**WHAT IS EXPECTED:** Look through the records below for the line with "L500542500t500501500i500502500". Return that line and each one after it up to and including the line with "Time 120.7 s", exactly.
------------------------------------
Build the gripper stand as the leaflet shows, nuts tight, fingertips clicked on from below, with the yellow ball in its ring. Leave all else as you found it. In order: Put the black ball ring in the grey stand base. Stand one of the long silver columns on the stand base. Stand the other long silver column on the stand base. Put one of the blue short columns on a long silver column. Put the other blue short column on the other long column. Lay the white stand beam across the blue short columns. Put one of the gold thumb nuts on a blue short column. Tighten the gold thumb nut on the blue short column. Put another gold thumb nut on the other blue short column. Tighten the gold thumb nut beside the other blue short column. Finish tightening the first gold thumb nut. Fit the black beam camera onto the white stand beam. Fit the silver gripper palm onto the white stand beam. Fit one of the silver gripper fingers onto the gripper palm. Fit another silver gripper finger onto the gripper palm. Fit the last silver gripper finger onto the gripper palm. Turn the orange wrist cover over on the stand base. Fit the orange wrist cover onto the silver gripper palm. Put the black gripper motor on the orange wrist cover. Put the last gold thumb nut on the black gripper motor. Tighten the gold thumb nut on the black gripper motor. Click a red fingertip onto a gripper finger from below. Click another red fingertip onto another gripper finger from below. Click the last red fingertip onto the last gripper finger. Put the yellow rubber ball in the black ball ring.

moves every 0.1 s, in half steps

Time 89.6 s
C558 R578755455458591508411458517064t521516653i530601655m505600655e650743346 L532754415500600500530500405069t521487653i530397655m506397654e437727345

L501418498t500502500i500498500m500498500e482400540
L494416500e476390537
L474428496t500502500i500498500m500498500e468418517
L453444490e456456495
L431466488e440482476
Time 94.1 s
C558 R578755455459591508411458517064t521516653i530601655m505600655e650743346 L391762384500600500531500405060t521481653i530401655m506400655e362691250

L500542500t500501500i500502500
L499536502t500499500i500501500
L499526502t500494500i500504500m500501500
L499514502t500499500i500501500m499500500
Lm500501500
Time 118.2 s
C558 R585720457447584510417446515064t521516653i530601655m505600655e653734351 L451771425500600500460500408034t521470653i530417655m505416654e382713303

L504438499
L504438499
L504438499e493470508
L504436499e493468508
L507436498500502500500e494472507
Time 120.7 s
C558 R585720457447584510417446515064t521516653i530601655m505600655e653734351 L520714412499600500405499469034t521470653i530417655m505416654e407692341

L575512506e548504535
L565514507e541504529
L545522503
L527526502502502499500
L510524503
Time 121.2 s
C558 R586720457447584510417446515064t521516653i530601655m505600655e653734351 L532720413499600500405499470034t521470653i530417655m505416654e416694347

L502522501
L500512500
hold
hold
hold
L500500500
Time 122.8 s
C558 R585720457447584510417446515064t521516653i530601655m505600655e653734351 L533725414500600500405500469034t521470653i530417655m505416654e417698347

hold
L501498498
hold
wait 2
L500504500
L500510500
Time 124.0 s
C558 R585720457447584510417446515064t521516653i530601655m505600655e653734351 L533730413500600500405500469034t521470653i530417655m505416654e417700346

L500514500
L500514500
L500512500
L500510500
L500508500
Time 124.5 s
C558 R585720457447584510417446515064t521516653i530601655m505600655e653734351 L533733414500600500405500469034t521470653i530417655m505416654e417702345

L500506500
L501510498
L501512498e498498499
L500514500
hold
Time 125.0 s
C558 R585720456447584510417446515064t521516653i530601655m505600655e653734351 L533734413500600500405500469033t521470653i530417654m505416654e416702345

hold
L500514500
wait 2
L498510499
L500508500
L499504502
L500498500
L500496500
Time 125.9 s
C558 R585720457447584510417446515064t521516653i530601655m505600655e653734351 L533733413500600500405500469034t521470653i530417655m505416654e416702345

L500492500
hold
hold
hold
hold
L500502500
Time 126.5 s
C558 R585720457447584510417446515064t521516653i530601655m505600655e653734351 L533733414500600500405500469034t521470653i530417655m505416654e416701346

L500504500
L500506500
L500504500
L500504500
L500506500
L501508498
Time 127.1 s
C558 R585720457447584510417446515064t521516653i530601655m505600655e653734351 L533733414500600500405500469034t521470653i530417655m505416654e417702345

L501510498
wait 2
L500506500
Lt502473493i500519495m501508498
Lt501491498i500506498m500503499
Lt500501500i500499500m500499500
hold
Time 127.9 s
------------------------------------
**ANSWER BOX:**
L500542500t500501500i500502500
L499536502t500499500i500501500
L499526502t500494500i500504500m500501500
L499514502t500499500i500501500m499500500
Lm500501500
Time 118.2 s
C558 R585720457447584510417446515064t521516653i530601655m505600655e653734351 L451771425500600500460500408034t521470653i530417655m505416654e382713303

L504438499
L504438499
L504438499e493470508
L504436499e493468508
L507436498500502500500e494472507
Time 120.7 s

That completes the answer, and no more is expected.